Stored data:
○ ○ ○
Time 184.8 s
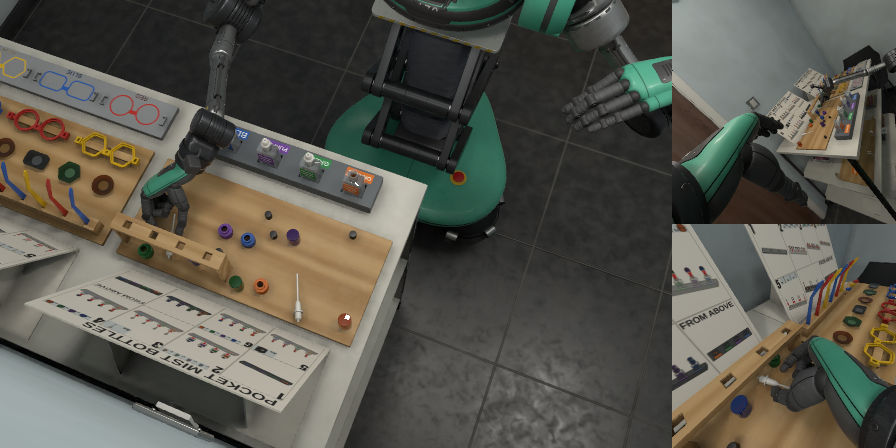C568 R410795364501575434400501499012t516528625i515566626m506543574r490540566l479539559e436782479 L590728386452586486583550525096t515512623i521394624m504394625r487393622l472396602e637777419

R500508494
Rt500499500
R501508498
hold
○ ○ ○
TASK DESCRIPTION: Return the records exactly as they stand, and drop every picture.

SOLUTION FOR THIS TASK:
Time 184.8 s
C568 R410795364501575434400501499012t516528625i515566626m506543574r490540566l479539559e436782479 L590728386452586486583550525096t515512623i521394624m504394625r487393622l472396602e637777419

R500508494
Rt500499500
R501508498
hold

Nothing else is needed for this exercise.